A exposição ocupa uma sala, são 48 fotografias (impressões originais, algumas com notas no verso). Lucia Moholy produziu 600 fotografias e publicou um livro relevante - 100 Anos de Fotografia - Uma História Cultural da Fotografia, da qual foram impressos 40 mil exemplares. A guerra impediu-o de ser republicado, explica a curadora, que, mesmo assim, conseguiu encontrar dois que estão na exposição. Nos capítulos finais, Lucia Moholy prevê que seremos capazes de transmitir imagens, "como se estivesse a falar do Instagram". Morreu em Zurique em 1989, onde viveu 30 anos, depois de ter recuperado parte do seu trabalho.

As herdeiras de Inge Morath

Seguindo os passos de Inge Morath. Olhares sobre o Danúbio junta quatro mulheres fotógrafas que receberam o prémio com o nome da primeira mulher associada da agência Magnum para fotógrafas com menos de 30 anos numa exposição que pode ser vista na sede da Fundação Telefonica, até 2 de outubro.

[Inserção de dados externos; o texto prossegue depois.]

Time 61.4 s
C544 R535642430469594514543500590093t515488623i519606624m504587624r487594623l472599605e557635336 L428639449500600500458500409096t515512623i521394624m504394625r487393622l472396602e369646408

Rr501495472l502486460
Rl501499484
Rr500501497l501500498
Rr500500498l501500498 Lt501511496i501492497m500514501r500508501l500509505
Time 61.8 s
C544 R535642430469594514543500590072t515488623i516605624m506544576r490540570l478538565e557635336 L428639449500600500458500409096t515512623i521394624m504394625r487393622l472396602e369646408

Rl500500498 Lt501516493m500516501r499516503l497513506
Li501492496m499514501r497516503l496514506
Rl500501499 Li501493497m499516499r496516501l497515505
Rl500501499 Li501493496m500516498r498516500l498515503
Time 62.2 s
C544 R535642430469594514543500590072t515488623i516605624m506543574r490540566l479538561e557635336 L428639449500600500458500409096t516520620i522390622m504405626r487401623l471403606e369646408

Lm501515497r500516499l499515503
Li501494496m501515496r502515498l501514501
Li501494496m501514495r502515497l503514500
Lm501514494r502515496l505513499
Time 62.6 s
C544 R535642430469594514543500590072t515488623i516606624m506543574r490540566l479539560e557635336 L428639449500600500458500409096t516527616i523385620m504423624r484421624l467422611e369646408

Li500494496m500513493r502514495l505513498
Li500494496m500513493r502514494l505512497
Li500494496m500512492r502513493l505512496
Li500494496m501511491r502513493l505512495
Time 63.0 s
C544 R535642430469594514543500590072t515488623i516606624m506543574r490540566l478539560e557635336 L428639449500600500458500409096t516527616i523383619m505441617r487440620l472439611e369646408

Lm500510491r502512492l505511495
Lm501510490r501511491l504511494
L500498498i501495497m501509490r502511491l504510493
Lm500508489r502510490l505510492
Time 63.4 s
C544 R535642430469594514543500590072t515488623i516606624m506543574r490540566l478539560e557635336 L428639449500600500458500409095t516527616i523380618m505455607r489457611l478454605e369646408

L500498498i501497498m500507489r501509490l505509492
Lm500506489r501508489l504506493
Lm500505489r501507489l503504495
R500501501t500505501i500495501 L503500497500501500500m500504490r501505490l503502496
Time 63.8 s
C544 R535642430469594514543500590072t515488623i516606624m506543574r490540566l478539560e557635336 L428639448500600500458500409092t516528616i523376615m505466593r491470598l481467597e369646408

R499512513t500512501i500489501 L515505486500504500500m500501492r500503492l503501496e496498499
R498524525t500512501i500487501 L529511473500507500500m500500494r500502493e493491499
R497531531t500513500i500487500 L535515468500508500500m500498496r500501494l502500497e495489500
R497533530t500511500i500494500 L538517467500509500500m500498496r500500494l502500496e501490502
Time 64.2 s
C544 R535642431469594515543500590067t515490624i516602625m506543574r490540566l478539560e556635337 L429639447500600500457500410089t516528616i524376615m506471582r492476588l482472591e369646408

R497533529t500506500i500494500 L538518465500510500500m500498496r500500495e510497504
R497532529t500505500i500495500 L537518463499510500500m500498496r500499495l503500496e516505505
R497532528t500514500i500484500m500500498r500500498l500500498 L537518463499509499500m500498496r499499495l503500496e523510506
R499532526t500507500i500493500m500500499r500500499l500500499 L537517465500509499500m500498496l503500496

O projeto, financiado com recurso a crowdfunding, nasceu em 2012, durante um almoço em Viena (no dia em que se conheceram): uma viagem pelo Danúbio, emulando a própria Morath, com um camião a funcionar como galeria de arte, parando em localidades, mostrando o trabalho em curso. "Sentimos que as pessoas nunca podem participar, o camião foi uma maneira de levar o projeto a pequenas comunidades", diz Claire Martin, australiana, uma das participantes. As outras são a norte-americana Emily Schiffer, a britânica Olivia Arthur e a espanhola Lurdes R. Basolí. Entre paragens, as fotógrafas, uma delas com a filha e outra grávida, fizeram os seus próprios projetos. "Ter família pode ser um obstáculo, não acreditamos que seja verdade e contrariamos essa ideia." Por outro lado, admite Claire: "Queríamos mostrar o feeling caótico da exposição." Está tudo lá.